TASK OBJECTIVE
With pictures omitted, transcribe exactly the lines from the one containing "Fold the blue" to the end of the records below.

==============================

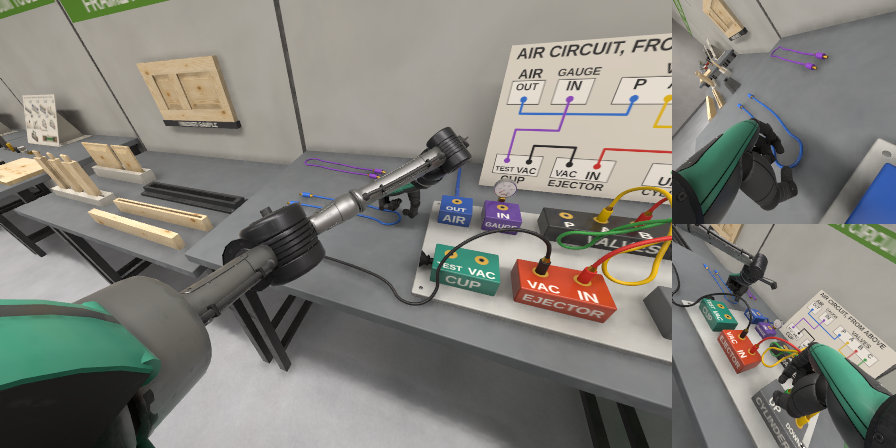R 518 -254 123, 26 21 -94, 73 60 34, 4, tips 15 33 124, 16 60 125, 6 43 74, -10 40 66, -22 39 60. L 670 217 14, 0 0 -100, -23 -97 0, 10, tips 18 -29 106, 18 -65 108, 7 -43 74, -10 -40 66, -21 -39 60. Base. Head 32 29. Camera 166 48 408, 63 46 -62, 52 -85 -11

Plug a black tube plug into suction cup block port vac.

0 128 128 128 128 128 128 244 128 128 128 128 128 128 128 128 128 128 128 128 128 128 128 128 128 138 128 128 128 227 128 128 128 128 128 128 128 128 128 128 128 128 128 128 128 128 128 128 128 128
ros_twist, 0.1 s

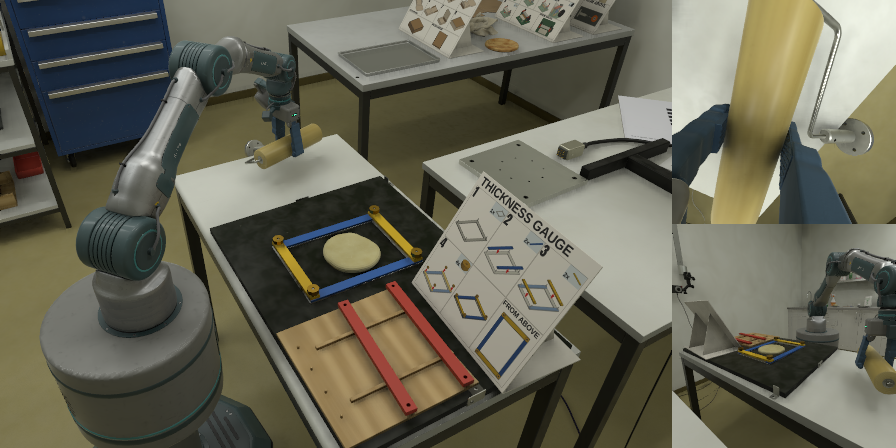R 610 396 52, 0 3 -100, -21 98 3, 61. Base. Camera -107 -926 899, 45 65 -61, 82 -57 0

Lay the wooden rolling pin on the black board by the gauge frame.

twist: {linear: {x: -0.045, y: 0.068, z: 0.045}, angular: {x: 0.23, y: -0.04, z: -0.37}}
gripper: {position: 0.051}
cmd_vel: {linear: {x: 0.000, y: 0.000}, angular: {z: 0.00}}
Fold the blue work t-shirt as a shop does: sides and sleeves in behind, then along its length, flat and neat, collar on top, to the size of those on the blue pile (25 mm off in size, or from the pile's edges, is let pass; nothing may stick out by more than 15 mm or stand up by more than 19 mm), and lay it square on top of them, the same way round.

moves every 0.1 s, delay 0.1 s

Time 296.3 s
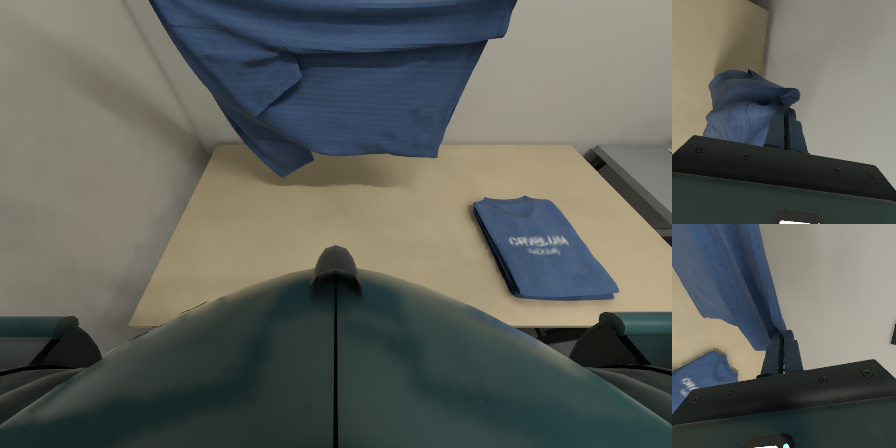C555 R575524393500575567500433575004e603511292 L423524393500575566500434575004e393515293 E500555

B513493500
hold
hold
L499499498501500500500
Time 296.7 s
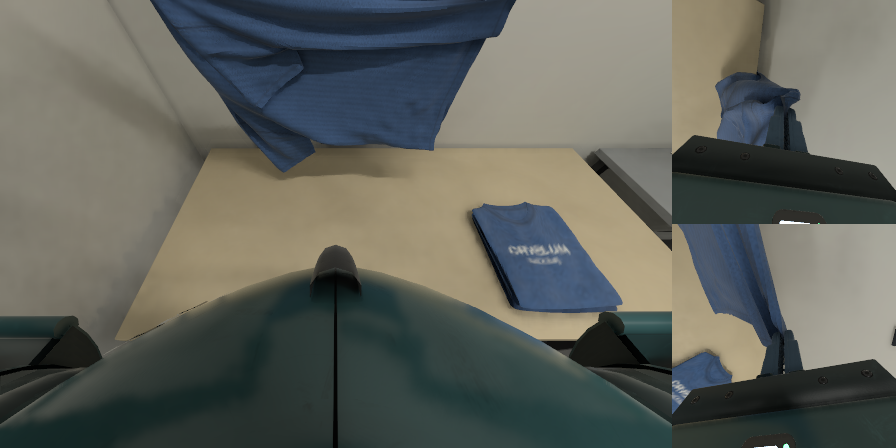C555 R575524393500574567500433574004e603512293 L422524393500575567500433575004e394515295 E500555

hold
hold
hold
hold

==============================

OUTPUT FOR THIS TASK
Fold the blue work t-shirt as a shop does: sides and sleeves in behind, then along its length, flat and neat, collar on top, to the size of those on the blue pile (25 mm off in size, or from the pile's edges, is let pass; nothing may stick out by more than 15 mm or stand up by more than 19 mm), and lay it square on top of them, the same way round.

moves every 0.1 s, delay 0.1 s

Time 296.3 s
C555 R575524393500575567500433575004e603511292 L423524393500575566500434575004e393515293 E500555

B513493500
hold
hold
L499499498501500500500
Time 296.7 s
C555 R575524393500574567500433574004e603512293 L422524393500575567500433575004e394515295 E500555

hold
hold
hold
hold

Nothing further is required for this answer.